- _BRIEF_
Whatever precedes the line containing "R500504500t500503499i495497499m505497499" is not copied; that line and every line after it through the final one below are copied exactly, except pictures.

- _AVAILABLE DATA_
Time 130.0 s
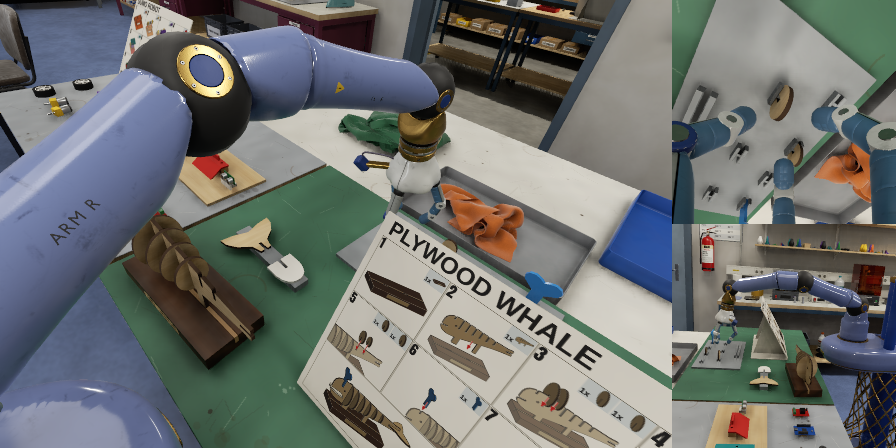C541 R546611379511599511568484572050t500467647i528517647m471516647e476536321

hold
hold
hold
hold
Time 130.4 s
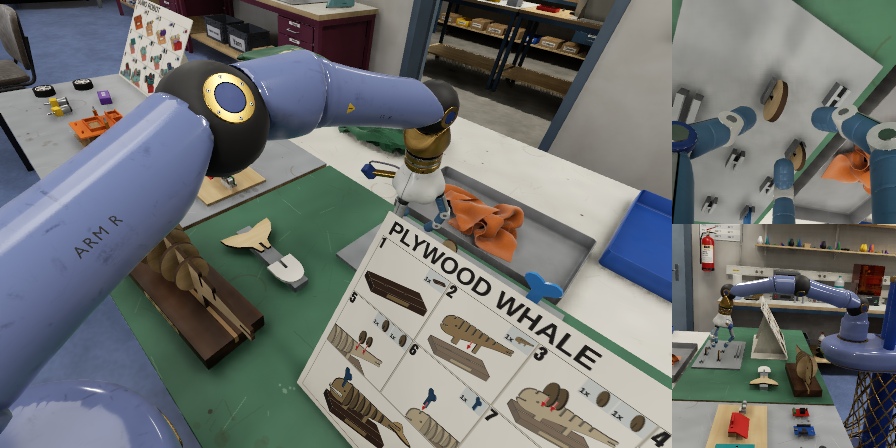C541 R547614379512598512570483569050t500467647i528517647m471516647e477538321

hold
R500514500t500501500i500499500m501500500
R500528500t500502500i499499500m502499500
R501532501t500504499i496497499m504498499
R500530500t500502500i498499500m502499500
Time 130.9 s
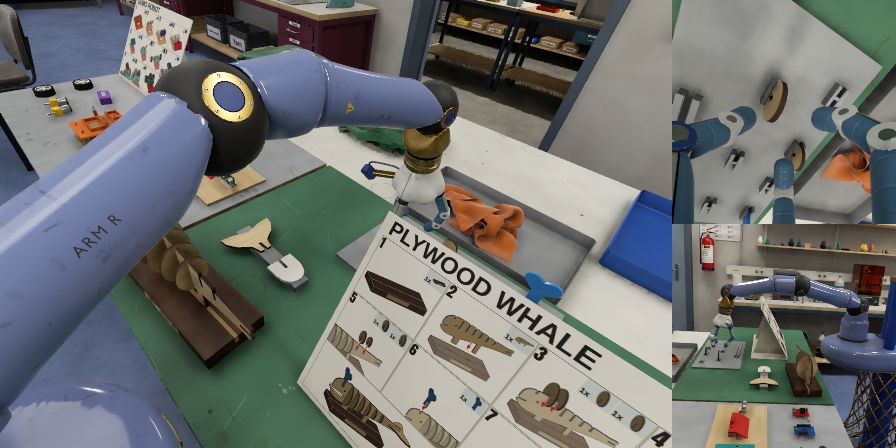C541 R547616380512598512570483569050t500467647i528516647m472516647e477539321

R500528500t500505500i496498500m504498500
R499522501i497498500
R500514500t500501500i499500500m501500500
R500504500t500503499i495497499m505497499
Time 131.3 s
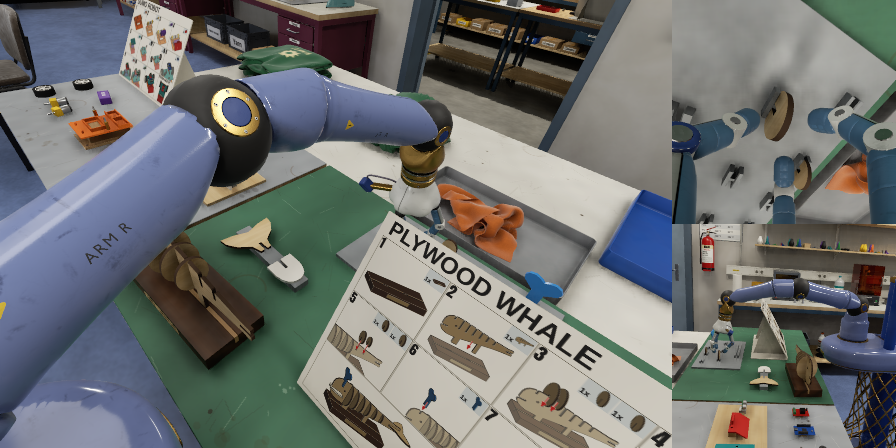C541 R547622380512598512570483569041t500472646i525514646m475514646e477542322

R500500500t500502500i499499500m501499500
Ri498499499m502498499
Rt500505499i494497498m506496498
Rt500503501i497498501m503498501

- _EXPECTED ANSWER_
R500504500t500503499i495497499m505497499
Time 131.3 s
C541 R547622380512598512570483569041t500472646i525514646m475514646e477542322

R500500500t500502500i499499500m501499500
Ri498499499m502498499
Rt500505499i494497498m506496498
Rt500503501i497498501m503498501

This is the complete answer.